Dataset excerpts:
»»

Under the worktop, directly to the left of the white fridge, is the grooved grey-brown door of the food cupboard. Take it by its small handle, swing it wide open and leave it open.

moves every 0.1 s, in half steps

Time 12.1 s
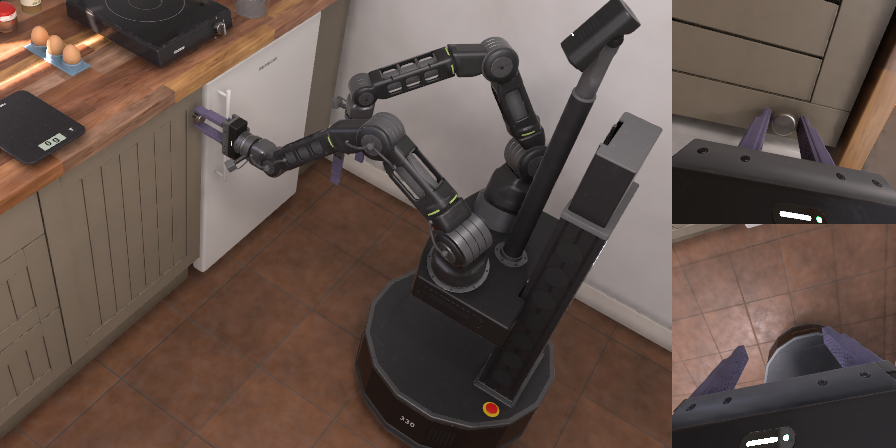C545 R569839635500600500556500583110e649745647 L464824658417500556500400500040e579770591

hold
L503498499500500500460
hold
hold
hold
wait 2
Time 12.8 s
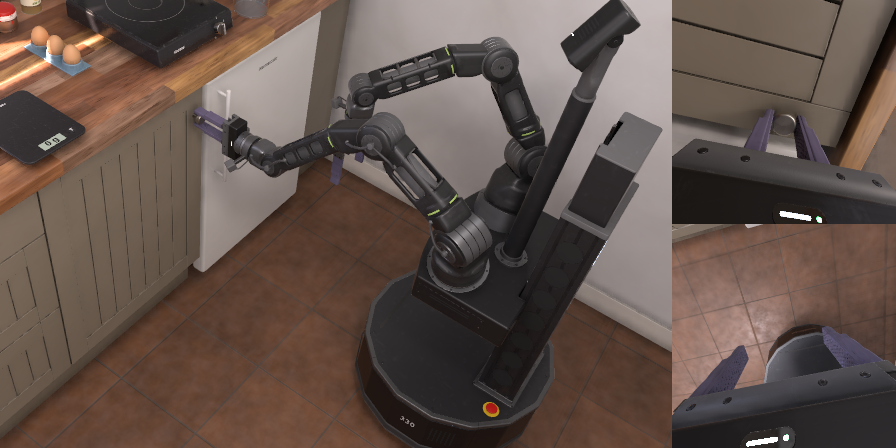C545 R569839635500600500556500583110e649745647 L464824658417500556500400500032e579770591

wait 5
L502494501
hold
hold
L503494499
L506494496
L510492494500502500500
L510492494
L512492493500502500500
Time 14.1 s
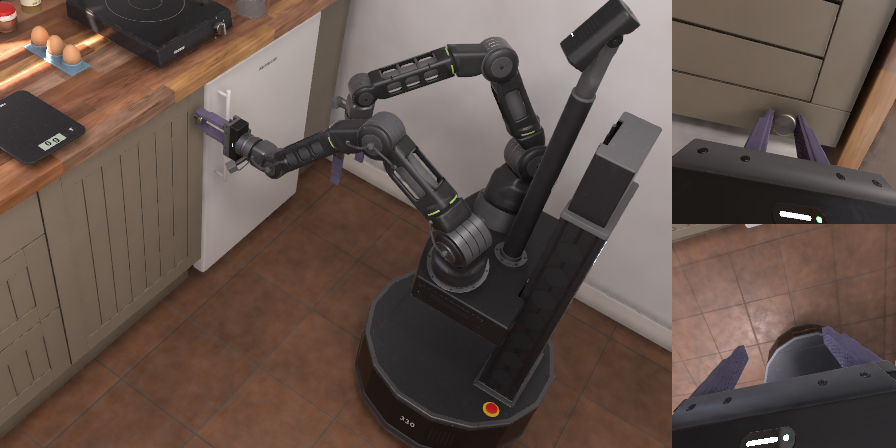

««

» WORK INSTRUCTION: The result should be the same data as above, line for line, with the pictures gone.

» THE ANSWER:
Under the worktop, directly to the left of the white fridge, is the grooved grey-brown door of the food cupboard. Take it by its small handle, swing it wide open and leave it open.

moves every 0.1 s, in half steps

Time 12.1 s
C545 R569839635500600500556500583110e649745647 L464824658417500556500400500040e579770591

hold
L503498499500500500460
hold
hold
hold
wait 2
Time 12.8 s
C545 R569839635500600500556500583110e649745647 L464824658417500556500400500032e579770591

wait 5
L502494501
hold
hold
L503494499
L506494496
L510492494500502500500
L510492494
L512492493500502500500
Time 14.1 s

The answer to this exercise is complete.